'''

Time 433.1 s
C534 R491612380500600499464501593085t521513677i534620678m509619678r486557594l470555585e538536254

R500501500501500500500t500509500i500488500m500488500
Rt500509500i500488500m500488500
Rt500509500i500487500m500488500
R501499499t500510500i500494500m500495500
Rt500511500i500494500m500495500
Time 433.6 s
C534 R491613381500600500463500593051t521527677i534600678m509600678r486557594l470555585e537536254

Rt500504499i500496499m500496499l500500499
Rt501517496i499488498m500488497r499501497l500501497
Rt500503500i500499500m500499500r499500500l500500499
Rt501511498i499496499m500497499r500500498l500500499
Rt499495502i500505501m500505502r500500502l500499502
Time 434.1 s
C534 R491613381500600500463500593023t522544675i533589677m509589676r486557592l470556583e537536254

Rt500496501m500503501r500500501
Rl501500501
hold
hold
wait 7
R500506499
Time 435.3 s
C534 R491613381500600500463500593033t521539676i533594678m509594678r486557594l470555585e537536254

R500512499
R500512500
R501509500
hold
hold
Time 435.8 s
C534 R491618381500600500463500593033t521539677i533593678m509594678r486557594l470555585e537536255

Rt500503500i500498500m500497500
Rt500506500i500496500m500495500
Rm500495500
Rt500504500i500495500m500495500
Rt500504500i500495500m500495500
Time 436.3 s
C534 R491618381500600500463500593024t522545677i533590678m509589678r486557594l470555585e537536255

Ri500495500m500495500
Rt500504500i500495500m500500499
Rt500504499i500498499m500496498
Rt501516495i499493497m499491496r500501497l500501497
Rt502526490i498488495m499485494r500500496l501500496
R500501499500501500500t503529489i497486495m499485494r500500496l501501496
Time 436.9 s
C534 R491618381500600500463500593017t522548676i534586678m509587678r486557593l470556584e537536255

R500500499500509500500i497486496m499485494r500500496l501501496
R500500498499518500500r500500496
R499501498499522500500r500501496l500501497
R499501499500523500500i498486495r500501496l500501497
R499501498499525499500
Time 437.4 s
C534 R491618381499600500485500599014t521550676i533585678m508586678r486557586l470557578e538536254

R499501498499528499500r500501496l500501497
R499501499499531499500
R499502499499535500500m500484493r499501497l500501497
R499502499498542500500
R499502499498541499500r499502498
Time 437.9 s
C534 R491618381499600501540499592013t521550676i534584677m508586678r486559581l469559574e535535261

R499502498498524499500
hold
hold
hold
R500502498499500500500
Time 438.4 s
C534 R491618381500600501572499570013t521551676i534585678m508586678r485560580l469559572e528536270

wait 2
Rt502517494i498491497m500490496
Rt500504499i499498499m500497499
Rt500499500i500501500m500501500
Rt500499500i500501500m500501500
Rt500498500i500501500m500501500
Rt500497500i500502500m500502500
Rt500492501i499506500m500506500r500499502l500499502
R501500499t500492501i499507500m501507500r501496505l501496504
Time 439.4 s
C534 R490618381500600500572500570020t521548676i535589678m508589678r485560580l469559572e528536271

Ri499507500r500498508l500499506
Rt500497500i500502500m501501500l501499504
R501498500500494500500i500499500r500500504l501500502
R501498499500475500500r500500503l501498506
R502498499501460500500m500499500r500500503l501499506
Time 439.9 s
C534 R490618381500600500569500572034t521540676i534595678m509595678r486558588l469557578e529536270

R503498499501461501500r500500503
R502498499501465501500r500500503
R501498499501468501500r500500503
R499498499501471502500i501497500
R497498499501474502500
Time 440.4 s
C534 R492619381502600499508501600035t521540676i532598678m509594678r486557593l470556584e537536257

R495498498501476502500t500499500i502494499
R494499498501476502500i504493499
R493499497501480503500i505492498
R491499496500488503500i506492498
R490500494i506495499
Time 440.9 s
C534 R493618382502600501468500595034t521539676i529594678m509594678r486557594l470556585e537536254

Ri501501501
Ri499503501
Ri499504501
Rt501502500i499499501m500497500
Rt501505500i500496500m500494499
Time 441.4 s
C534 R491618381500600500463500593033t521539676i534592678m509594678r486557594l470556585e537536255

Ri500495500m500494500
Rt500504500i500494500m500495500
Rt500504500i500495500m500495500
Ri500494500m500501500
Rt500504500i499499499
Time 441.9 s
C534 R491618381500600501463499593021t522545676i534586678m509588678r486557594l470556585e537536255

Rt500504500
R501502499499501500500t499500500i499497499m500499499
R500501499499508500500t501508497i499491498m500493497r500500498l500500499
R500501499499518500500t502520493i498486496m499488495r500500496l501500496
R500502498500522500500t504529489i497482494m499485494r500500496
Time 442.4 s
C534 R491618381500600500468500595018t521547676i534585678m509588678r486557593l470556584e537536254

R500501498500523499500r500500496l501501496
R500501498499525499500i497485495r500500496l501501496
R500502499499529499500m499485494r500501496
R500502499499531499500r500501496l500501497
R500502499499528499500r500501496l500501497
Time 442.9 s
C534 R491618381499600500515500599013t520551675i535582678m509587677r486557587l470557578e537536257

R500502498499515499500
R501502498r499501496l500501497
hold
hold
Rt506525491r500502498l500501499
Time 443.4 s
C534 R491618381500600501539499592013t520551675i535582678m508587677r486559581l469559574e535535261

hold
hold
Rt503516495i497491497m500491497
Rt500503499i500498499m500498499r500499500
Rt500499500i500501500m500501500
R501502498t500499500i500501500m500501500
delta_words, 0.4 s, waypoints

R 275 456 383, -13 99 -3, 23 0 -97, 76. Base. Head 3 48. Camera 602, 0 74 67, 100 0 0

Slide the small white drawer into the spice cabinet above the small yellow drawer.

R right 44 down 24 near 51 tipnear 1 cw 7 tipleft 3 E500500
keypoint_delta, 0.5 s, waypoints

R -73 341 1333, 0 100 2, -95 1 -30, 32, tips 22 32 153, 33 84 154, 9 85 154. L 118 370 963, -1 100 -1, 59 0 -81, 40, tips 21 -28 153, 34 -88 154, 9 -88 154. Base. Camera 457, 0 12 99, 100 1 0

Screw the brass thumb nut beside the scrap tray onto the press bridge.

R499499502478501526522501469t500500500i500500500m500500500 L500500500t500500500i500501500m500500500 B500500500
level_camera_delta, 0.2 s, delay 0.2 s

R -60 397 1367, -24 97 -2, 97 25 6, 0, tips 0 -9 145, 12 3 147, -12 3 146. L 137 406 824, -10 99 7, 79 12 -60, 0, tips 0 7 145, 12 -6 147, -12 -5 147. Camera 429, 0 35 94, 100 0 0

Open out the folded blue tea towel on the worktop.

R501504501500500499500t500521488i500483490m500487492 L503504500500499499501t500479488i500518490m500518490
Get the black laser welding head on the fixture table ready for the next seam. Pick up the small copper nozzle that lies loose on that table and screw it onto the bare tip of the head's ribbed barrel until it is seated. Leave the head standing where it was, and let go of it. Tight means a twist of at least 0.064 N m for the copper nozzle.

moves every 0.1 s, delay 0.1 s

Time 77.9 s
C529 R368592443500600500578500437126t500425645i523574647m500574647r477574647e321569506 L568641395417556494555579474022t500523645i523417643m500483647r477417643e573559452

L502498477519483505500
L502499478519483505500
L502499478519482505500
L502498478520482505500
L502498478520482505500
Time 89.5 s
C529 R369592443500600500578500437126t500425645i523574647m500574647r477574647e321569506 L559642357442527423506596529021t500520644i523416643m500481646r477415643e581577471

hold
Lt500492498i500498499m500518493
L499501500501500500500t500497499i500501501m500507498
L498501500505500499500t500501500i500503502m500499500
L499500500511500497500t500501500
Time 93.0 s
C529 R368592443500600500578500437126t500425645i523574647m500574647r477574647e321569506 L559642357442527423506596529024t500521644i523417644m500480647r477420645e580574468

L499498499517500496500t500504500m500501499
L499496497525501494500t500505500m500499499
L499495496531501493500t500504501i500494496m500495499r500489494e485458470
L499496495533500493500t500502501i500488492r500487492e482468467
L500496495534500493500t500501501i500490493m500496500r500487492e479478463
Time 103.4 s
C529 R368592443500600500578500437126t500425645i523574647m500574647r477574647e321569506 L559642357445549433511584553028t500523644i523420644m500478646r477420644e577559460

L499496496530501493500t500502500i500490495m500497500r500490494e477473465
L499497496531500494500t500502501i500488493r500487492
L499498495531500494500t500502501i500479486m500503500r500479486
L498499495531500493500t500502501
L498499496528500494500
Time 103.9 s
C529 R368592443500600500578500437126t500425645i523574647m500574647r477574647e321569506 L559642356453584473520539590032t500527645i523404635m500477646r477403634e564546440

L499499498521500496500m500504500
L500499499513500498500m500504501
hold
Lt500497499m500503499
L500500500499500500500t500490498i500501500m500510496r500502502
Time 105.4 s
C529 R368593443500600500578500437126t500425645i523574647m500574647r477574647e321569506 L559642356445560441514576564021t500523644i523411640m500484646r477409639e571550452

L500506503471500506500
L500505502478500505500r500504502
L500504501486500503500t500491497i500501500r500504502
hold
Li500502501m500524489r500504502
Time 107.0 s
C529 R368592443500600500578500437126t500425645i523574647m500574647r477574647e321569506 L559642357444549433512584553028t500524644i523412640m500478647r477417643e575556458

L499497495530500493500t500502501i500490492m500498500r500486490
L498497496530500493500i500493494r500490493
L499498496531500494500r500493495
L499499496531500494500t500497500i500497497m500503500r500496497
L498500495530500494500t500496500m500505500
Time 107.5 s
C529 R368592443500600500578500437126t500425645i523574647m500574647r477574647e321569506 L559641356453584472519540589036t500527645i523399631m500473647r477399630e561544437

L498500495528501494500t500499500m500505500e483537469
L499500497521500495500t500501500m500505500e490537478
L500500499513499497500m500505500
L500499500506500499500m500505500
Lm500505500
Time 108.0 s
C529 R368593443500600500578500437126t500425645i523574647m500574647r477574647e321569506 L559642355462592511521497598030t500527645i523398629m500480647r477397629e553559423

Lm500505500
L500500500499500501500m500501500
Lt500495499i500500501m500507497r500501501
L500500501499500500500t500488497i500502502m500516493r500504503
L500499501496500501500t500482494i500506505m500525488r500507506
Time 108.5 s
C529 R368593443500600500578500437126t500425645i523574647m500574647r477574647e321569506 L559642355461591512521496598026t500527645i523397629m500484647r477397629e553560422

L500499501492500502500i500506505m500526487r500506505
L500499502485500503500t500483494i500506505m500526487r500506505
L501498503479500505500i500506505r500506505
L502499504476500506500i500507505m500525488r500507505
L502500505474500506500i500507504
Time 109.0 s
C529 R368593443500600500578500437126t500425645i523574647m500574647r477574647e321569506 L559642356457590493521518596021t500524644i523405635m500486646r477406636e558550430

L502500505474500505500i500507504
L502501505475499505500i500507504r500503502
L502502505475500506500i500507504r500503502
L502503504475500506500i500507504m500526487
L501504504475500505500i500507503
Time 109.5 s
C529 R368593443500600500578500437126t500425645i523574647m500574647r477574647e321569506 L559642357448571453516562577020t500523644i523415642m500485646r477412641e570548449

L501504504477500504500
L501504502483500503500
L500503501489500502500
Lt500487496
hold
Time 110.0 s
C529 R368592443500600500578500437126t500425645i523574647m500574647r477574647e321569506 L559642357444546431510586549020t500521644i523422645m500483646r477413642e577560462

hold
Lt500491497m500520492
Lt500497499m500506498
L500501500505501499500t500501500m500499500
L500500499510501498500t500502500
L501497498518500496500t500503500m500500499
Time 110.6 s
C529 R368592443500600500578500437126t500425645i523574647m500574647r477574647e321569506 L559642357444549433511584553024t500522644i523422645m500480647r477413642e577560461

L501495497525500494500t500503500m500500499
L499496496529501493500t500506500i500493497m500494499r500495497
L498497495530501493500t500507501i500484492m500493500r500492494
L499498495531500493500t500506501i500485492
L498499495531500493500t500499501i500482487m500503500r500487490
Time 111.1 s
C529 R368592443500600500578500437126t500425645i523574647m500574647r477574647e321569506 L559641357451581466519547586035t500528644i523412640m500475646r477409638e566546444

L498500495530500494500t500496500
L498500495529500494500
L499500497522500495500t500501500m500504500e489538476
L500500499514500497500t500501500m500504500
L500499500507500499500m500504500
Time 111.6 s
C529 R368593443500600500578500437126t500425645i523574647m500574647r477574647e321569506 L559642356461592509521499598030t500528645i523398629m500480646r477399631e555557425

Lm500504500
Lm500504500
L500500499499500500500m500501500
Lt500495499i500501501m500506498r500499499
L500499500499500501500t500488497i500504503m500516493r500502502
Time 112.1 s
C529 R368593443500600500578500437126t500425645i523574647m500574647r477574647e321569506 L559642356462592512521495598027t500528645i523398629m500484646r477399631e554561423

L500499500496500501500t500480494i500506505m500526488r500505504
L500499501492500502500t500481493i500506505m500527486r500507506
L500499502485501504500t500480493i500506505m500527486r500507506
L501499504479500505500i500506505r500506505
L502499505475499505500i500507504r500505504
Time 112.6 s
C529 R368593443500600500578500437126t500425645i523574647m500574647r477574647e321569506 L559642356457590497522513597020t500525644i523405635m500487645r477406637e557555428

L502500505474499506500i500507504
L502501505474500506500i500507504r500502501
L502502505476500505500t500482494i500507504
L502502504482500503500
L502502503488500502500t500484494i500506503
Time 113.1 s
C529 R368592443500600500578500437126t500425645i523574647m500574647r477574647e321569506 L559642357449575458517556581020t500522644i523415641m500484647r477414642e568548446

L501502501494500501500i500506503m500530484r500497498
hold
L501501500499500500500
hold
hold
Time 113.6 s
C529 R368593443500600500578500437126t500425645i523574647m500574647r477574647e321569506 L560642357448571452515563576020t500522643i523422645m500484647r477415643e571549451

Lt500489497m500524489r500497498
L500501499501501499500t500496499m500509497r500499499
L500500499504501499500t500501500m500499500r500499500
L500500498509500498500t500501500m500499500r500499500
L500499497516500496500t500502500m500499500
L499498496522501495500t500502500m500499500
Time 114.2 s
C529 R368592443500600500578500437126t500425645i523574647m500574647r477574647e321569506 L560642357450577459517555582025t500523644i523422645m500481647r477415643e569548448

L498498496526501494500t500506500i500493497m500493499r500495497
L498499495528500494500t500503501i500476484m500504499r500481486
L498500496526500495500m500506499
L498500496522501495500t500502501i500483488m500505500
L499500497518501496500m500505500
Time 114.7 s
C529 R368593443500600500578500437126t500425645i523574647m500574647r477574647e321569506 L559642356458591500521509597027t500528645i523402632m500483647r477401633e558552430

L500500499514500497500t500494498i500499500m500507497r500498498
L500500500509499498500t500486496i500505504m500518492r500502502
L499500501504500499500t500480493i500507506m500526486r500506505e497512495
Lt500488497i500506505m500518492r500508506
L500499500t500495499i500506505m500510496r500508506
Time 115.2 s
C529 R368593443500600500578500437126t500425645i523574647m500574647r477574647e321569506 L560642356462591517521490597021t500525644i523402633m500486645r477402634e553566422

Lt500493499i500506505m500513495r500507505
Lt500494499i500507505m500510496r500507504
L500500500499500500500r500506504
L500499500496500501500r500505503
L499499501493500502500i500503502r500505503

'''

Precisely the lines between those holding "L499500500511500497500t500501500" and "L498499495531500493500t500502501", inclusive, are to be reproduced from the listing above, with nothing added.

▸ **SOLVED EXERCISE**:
L499500500511500497500t500501500
Time 93.0 s
C529 R368592443500600500578500437126t500425645i523574647m500574647r477574647e321569506 L559642357442527423506596529024t500521644i523417644m500480647r477420645e580574468

L499498499517500496500t500504500m500501499
L499496497525501494500t500505500m500499499
L499495496531501493500t500504501i500494496m500495499r500489494e485458470
L499496495533500493500t500502501i500488492r500487492e482468467
L500496495534500493500t500501501i500490493m500496500r500487492e479478463
Time 103.4 s
C529 R368592443500600500578500437126t500425645i523574647m500574647r477574647e321569506 L559642357445549433511584553028t500523644i523420644m500478646r477420644e577559460

L499496496530501493500t500502500i500490495m500497500r500490494e477473465
L499497496531500494500t500502501i500488493r500487492
L499498495531500494500t500502501i500479486m500503500r500479486
L498499495531500493500t500502501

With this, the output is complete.